Losing weight will help to prevent diabetes. It is best to lose weight gradually – five to 10 per cent of body weight within one year is realistic and can lead to many health benefits. 

Encourage customers to check their weight and waist measurements periodically. Explain the importance of measuring the waist accurately. For example, it is not the same as belt or waist size in trousers and skirts. Refer customers to the NHS Choices: Why is my waist size important? which explains how to take the measurement. Men with a waist greater than 37 inches (94cm) and women with a waist greater than 31.5 inches (80cm) are at increased risk and should be encouraged to lose weight.

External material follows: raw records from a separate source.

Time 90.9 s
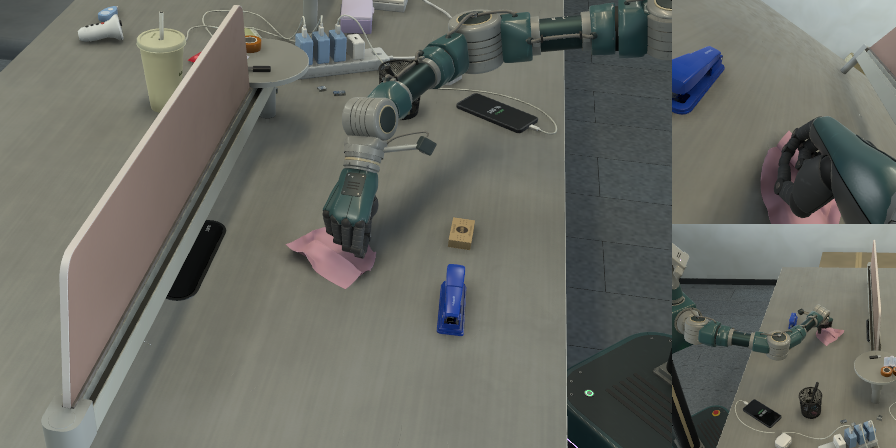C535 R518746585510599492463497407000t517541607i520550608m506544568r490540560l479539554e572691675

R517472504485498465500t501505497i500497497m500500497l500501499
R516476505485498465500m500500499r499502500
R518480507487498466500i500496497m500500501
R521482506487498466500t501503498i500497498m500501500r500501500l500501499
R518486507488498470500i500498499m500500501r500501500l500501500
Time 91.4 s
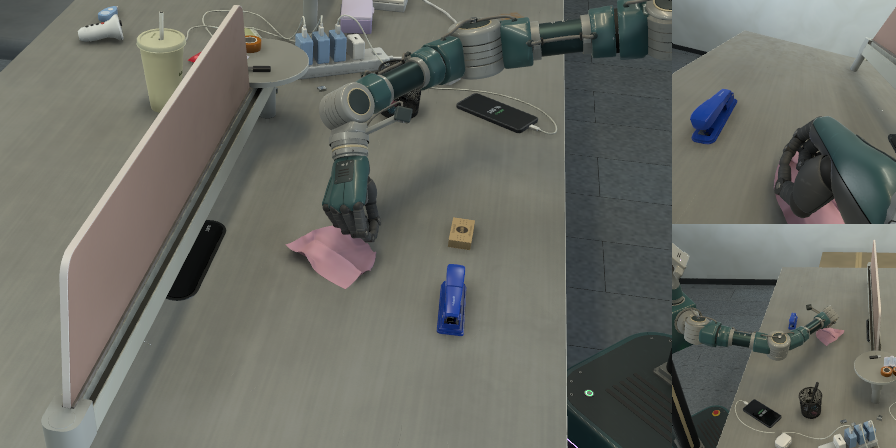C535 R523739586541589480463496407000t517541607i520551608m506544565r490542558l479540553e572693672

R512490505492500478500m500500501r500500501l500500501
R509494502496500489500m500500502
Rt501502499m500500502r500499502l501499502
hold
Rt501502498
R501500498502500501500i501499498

Some customers who are struggling with their weight may benefit from additional support, such as a weight loss support group, a registered dietitian or a type 2 diabetes prevention programme. Find out what services are available in your area.

Physical activity

Exercise is good for everyone but for people at risk of type 2 diabetes, it improves blood glucose control. Combined with healthy eating and portion size control, it also helps people to lose weight.

Walking briskly for 30 minutes on five days each week is recommended as the minimum requirement for adults. The time can be split into five- or 10-minute chunks of activity. Encourage customers to record their physical activity with a pedometer, some of which are available as apps. The NHS recommends 10,000 steps a day, which could burn 500 calories a day or 3,500 calories a week – sufficient to lose about one pound of body fat. The NHS Active 10 app records the number of steps a person takes each day, the time spent on brisk walking and whether a person has managed one or more bursts of 10 minutes activity, for example either walking briskly or on a step machine. While this is less than the recommended 150 minutes activity each week, bouts of brisk activity can bring some health benefits. 

Other activities that can be suggested include:

  • Walk up the stairs rather than taking the lift
  • For short journeys, walk or cycle. On longer journeys, get off the bus or train one stop early or park the car further away
  • Housework, washing the car, decorating and gardening
  • Get a dog!

Once a person has included basic types of physical activity, other activities such as swimming, tennis, going to a gym, football or dancing could be considered.

Learning activities

  • Download an app that records your physical activity. Keep your phone in your pocket and see how active you are
  • Research the opportunities to be physically active in your area. Keep a record in the pharmacy to provide information for customers
  • Can you explain to a customer how to measure their waist circumference?
  • Identify as many ways as possible that customers could use to reduce portion sizes of food.